Laksmi menjawab dengan hati-hati, "Ini adalah pengalaman yang menguras energi, tapi saya senang dengan hasilnya." Dia mencoba tersenyum, meskipun perasaan tegangnya masih terasa jelas.

Jaka menanggapi dengan sopan, "Ya, sidang itu benar-benar menguji kemampuan kami. Tapi, seperti yang dikatakan Laksmi, hasilnya memang patut diapresiasi."

Sarah mengangguk mengerti, mencoba untuk menciptakan iklim yang nyaman di sekitar mereka. Namun, kecanggungan di antara Laksmi dan Jaka seolah menjadi semakin terasa dengan setiap saat yang berlalu.

Saat pelayan datang untuk mengambil pesanan minuman, keheningan yang tidak nyaman kembali meliputi mereka. Sarah, yang tidak bisa menahan keheningan lebih lama, mencoba mengalihkan perhatian mereka. "Bagaimana dengan cuaca akhir-akhir ini?" tanya Sarah dengan nada coba-coba.

Laksmi dan Jaka saling bertatapan sejenak sebelum Laksmi menjawab dengan ragu, "Hmm, cuaca cukup baik belakangan ini."

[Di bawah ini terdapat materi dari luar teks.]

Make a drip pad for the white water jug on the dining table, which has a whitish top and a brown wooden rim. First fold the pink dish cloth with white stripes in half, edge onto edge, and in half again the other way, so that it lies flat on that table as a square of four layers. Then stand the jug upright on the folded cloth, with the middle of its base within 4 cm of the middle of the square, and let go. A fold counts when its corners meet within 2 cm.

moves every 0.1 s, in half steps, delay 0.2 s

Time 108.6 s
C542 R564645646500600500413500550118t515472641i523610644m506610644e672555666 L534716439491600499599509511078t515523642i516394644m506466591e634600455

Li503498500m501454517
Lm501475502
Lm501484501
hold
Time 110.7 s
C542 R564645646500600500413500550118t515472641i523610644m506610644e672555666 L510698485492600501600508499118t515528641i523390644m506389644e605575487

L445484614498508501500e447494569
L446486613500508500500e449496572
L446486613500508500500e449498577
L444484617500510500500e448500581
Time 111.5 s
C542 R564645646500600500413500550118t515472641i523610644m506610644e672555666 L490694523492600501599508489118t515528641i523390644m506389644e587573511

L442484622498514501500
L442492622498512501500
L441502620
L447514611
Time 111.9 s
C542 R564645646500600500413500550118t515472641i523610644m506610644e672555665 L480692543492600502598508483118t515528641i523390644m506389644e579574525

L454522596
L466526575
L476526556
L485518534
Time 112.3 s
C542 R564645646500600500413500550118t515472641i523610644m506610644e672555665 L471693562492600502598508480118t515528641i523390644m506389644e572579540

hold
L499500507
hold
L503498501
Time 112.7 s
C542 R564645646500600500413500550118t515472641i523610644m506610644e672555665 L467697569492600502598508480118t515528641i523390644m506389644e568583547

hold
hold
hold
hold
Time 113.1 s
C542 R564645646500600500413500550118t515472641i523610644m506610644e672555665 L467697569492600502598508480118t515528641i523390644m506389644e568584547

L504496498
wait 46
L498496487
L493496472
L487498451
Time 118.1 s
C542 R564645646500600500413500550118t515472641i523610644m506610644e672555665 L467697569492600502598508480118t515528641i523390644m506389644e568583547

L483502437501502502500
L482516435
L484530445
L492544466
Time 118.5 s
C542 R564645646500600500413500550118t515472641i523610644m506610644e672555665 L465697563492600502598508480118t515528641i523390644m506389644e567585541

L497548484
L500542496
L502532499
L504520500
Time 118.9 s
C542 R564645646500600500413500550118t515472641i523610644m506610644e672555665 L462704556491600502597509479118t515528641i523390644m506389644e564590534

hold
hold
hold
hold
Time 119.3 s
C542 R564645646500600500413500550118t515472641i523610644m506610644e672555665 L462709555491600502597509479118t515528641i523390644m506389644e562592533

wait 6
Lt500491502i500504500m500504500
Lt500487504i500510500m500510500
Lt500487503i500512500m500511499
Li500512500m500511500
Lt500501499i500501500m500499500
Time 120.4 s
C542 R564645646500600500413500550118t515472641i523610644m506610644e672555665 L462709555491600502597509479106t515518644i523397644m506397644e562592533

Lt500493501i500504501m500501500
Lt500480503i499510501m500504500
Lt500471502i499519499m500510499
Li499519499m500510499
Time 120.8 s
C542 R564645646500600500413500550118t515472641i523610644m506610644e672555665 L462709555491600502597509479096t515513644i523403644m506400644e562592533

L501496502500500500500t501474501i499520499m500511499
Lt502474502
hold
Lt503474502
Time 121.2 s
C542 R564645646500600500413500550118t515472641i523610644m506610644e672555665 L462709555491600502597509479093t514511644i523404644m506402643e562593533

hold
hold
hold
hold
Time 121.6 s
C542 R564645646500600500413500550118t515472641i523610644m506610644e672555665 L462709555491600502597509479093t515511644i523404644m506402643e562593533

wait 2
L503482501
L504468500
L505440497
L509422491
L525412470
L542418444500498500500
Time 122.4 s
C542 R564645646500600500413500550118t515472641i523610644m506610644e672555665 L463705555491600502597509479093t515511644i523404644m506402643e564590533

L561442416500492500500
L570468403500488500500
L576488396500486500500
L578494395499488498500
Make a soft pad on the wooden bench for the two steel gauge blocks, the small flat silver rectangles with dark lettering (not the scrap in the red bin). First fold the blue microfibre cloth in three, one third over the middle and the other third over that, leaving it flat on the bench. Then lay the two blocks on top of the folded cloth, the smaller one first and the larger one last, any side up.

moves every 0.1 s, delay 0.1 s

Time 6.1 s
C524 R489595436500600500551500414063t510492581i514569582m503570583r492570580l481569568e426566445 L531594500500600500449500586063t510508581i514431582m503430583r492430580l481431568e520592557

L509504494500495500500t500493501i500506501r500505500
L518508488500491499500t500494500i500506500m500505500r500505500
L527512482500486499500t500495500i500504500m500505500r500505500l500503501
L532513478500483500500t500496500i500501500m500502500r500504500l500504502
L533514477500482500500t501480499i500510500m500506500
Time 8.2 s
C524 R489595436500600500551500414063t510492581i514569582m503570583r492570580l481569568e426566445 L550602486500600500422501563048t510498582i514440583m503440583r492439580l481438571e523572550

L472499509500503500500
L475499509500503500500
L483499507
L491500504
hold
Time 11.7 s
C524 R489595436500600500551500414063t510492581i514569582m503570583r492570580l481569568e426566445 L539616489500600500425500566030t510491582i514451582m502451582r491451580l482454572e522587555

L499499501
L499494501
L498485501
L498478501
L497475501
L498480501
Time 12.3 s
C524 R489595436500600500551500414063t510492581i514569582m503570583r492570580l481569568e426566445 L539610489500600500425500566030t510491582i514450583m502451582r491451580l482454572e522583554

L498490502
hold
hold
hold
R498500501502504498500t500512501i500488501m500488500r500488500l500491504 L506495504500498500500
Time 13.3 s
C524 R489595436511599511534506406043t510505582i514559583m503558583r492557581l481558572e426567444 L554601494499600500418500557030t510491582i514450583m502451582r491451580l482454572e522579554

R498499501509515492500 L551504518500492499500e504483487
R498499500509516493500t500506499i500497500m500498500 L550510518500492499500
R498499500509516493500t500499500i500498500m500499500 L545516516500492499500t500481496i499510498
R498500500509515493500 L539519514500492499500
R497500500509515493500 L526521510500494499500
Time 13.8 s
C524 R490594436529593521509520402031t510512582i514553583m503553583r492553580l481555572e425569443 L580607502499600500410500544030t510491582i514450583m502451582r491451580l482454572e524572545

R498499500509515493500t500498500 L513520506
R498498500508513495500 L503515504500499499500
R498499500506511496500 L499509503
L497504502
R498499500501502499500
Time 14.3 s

Jaka menambahkan, "Ya, musim semi biasanya membawa cuaca yang menyenangkan."

Sarah tersenyum, mencoba untuk tetap optimis meskipun suasana yang tidak nyaman. "Bagaimana dengan rencana kalian untuk liburan musim panas ini? Sudah ada rencana?" tanyanya lagi, mencoba memecahkan keheningan.

Laksmi tersenyum tipis, "Belum ada rencana konkret, tapi mungkin akan ada waktu untuk beristirahat sebentar setelah sidang ini selesai."

Jaka mengangguk setuju, "Saya juga belum merencanakan apa pun. Mungkin akan ada waktu untuk berlibur sebentar setelah menyelesaikan beberapa kasus."

Sarah mencoba menciptakan percakapan yang tidak terlalu formal, tetapi kecanggungan di antara mereka seolah menjadi semakin dalam. Makan siang yang dimaksudkan untuk mendamaikan dan menciptakan atmosfer yang lebih hangat justru menjadi cerminan dari ketegangan yang terpendam di antara Laksmi dan Jaka.

Saat makan siang berlanjut, percakapan terus berjalan dengan canggung. Mereka berusaha untuk menunjukkan keprofesionalan mereka di hadapan Sarah dan rekan kerja lainnya, tetapi kehadiran satu sama lain di ruang yang begitu pribadi dan intim tidak bisa diabaikan.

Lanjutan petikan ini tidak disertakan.